Well stated. Pies not free even for the VC's. The double/triple dip is well known for the big guys, however for the smaller funds it's not there. Sarbanes killed the IPO which means that it's either M&A or profitability or Zombie status. That means a longer cycle - so VC's are in effect working for a paycheck (like the entrepreneurs) which is great because now everyone is in alignment.

Cheers,

Peter

Brad Feld

Thanks for the call out - your statement "I believe if everybody can be kept on the same page, value will continue to be generated, with minimal friction.

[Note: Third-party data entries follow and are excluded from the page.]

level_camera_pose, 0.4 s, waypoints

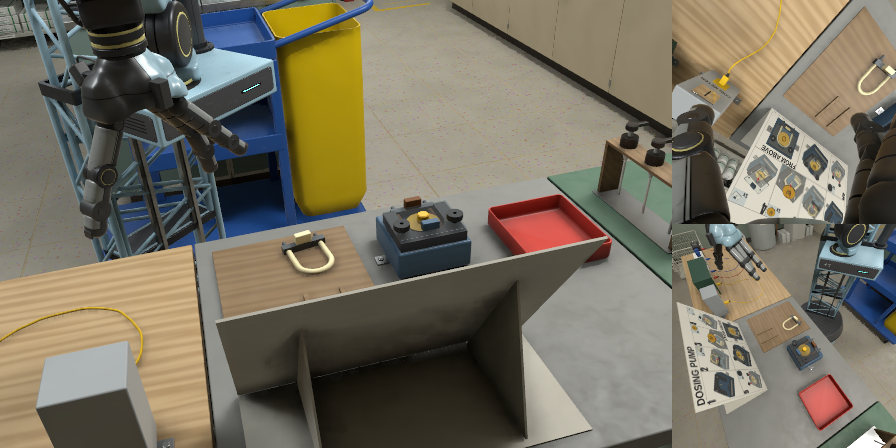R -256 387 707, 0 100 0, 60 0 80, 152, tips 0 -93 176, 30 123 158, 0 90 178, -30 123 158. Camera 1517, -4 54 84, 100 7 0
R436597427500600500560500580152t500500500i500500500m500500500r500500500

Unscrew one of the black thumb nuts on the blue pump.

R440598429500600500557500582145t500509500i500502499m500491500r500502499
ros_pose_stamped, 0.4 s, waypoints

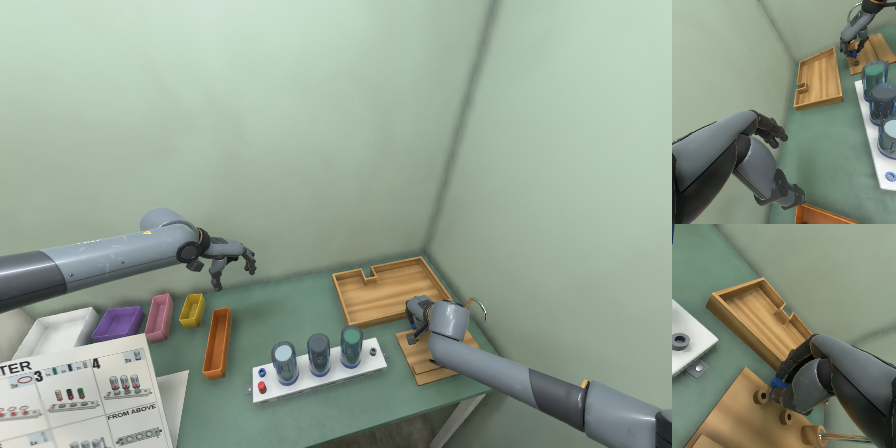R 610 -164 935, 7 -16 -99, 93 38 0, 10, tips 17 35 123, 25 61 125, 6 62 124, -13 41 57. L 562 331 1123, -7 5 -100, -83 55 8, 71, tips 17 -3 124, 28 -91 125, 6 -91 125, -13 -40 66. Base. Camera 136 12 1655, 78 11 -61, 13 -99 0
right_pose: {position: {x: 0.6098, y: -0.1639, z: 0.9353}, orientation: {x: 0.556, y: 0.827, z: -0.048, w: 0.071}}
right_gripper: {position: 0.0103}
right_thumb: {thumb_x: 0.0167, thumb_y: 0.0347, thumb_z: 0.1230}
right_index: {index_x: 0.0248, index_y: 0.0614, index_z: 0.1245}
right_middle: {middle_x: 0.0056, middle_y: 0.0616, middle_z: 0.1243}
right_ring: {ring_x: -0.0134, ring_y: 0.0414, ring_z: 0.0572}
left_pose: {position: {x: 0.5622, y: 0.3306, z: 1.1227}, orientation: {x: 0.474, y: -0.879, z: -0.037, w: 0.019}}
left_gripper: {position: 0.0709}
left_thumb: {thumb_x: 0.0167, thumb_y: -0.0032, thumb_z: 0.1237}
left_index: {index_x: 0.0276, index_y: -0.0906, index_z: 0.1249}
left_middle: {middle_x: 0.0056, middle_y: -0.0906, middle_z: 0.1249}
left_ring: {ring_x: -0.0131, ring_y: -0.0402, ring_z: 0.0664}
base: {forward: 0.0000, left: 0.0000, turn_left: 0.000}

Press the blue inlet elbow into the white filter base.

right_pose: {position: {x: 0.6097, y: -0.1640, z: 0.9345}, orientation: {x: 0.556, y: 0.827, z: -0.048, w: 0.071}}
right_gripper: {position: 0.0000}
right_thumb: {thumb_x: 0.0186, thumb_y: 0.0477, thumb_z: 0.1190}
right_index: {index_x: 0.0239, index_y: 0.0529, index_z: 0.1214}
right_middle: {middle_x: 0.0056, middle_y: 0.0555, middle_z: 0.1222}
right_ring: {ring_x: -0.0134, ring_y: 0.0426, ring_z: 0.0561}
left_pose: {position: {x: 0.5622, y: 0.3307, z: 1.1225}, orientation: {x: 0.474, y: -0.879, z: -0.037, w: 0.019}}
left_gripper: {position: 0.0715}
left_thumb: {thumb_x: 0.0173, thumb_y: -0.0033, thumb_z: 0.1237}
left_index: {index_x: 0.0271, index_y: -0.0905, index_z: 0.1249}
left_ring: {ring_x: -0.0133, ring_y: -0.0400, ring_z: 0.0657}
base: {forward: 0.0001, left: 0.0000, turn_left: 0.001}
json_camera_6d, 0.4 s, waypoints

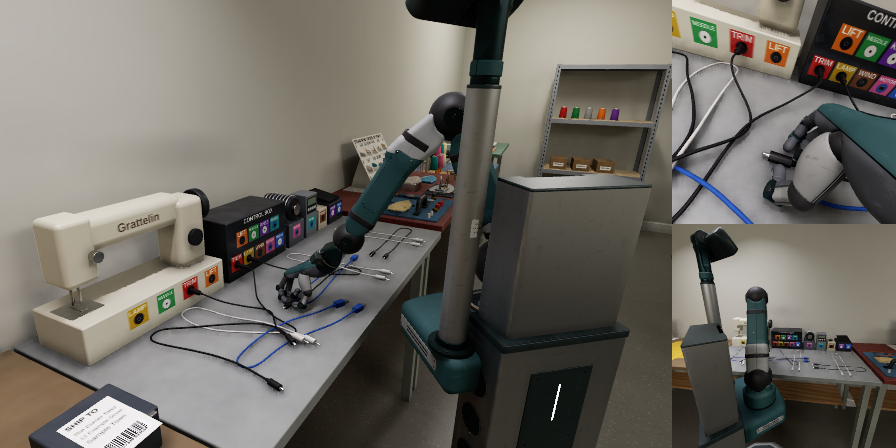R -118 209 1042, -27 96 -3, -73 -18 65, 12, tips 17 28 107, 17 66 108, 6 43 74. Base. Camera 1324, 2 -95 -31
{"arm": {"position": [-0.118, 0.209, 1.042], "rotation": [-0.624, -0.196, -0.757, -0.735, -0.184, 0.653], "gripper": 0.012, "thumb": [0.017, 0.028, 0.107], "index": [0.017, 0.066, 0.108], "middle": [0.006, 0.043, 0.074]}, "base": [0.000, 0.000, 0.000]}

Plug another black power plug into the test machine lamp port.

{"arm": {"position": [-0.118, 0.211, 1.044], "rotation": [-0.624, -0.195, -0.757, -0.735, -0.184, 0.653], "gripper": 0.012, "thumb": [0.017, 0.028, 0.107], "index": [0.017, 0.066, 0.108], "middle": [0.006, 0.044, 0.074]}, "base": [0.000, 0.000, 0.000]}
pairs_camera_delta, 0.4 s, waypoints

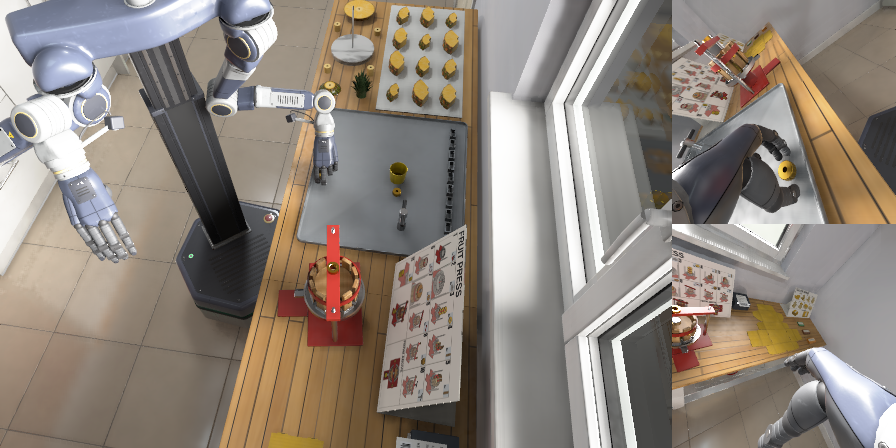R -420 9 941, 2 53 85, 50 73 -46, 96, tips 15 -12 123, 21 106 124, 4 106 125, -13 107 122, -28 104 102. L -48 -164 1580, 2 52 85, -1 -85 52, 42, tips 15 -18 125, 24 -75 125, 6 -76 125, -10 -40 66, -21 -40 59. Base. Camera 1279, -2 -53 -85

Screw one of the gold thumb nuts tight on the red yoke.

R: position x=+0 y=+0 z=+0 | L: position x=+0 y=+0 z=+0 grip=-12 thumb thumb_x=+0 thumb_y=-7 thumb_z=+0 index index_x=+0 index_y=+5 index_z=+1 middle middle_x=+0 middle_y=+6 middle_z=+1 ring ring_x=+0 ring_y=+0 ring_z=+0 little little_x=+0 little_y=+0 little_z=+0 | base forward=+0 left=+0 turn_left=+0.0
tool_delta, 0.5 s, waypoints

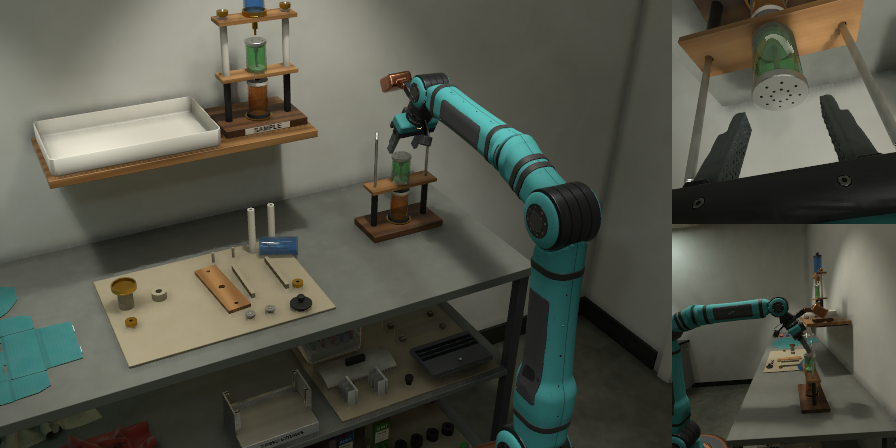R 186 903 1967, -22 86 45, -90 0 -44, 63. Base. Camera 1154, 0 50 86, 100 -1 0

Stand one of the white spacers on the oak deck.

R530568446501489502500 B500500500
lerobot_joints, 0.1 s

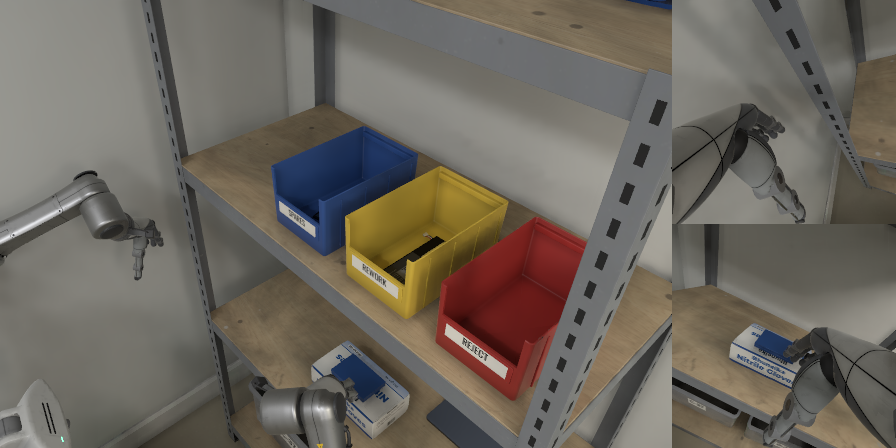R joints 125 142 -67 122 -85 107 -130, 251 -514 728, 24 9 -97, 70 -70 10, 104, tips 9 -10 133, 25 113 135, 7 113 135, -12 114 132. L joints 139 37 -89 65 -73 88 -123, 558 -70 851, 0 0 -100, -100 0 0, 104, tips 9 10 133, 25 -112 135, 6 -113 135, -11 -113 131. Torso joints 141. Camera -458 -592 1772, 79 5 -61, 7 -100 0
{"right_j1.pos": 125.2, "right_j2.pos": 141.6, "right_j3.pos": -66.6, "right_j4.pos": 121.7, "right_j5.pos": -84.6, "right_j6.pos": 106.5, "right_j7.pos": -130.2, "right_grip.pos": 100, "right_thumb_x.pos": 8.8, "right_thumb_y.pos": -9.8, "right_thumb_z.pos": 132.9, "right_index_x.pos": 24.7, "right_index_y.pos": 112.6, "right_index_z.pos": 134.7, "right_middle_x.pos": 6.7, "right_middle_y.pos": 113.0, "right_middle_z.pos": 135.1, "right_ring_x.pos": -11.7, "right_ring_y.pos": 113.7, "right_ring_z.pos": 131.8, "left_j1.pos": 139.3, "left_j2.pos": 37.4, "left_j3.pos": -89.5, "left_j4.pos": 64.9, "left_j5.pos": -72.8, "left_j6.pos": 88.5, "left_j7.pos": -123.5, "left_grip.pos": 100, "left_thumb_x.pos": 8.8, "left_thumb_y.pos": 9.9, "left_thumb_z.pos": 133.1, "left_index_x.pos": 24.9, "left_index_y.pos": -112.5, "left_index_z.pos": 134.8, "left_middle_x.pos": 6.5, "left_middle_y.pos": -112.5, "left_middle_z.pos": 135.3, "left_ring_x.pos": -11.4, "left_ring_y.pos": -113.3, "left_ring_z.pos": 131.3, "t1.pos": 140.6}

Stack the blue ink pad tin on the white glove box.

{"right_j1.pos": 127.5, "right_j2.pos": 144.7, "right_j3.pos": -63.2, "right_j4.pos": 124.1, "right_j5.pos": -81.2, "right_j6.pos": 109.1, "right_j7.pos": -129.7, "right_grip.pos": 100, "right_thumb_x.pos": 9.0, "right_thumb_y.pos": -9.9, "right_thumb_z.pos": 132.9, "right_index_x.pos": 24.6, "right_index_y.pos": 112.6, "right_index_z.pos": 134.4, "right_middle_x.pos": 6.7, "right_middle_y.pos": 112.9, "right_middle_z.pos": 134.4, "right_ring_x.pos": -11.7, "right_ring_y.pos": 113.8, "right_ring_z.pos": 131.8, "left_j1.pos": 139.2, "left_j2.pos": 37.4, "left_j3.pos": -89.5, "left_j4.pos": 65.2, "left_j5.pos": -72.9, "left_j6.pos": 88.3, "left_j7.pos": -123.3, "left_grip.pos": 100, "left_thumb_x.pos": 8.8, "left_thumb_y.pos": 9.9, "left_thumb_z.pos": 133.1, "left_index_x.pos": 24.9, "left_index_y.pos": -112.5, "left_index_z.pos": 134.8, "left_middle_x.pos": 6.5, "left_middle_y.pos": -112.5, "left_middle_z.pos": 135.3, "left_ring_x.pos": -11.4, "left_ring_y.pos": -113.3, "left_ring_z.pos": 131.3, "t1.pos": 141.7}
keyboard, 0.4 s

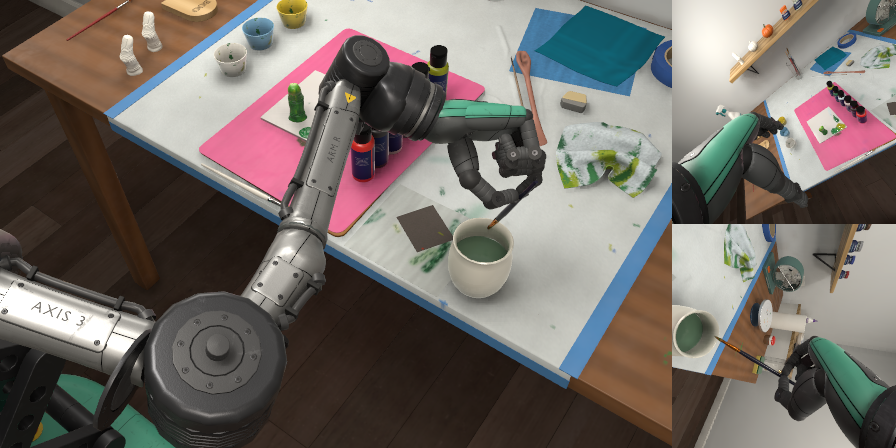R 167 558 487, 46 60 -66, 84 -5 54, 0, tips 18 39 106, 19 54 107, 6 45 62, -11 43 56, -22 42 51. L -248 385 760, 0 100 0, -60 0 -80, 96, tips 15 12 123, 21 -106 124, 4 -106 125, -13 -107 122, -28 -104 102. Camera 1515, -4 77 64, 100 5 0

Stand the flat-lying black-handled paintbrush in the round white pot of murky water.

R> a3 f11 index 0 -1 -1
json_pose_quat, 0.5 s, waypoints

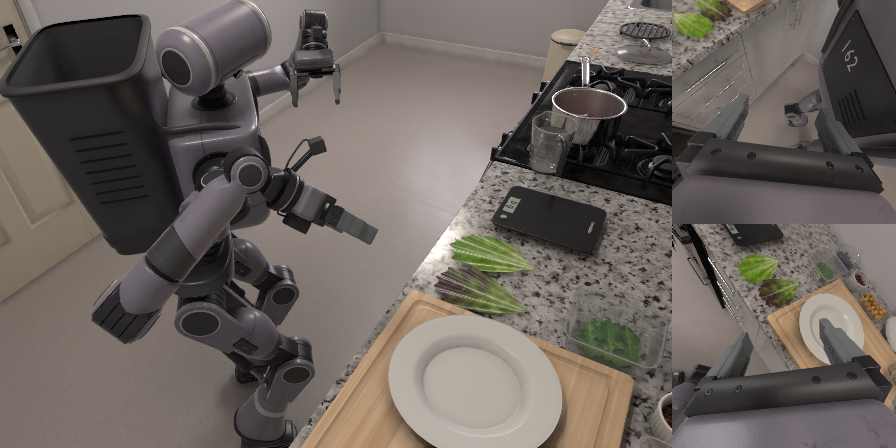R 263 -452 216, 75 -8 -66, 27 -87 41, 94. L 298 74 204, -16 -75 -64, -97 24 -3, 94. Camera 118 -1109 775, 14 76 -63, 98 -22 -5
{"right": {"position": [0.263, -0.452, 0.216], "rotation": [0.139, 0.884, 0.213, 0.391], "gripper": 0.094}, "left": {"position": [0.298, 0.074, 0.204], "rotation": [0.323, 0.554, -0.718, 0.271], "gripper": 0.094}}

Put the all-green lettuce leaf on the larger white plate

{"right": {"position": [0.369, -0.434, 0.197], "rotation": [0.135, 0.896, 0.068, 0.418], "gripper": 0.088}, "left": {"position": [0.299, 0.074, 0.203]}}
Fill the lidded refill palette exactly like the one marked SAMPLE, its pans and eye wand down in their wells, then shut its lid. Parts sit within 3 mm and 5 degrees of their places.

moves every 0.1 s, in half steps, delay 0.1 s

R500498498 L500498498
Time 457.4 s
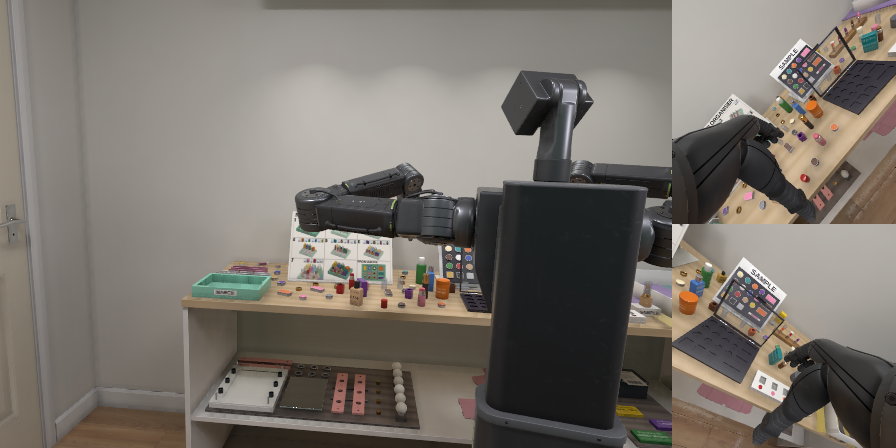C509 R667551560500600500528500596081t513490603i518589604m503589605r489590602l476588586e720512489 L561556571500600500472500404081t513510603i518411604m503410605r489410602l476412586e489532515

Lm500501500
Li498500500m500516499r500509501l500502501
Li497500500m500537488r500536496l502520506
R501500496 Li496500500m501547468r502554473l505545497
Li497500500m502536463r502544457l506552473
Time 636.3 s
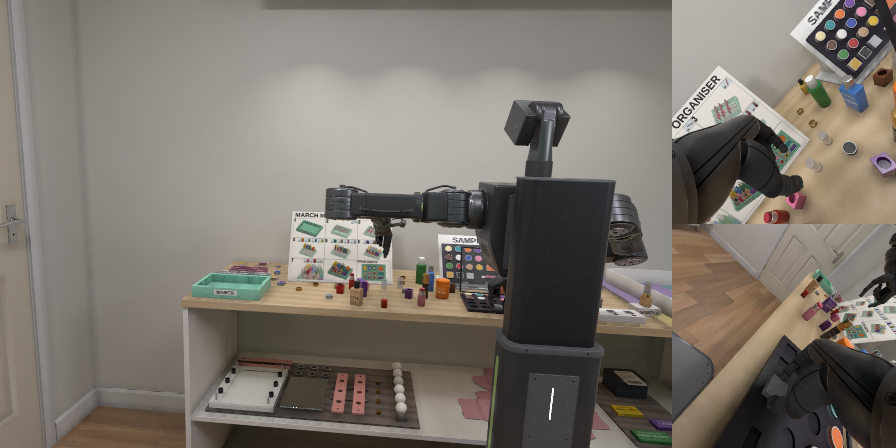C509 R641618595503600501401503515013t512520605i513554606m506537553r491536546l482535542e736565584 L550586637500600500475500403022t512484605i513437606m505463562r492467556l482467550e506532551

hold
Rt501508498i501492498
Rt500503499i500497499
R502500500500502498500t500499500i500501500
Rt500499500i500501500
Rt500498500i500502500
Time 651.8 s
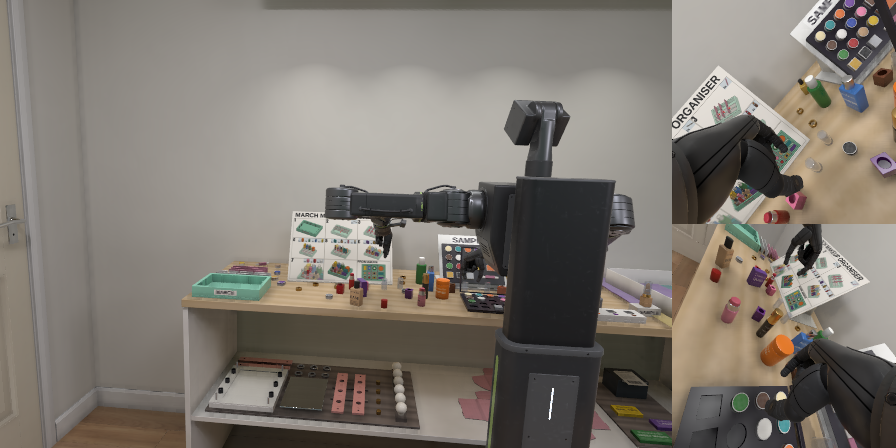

When one player in the ecosystem is out of step, however, you have an implosion." is right on the money.

There are many subtle aspects in fund dynamics that are sometimes hard to explain, but if the VC really understands them, believes them, and has an investor (LP) base that supports the construct, it works out nicely. For example, our goal is to always investment 100% of the fund. This means that we have to "recycle" our management fee - earn it from returns from our companies and then reinvest it. As a result, our LPs get 100% of their money invested, vs. 100% - the cumulative management fee. While the management fee pays the bills in the short term, this creates much better long term alignment since we are really playing for the profits on our investments.

This just reinforces your view of the importance of alignment throughout the chain of the investment (from LP to VC to entrepreneur).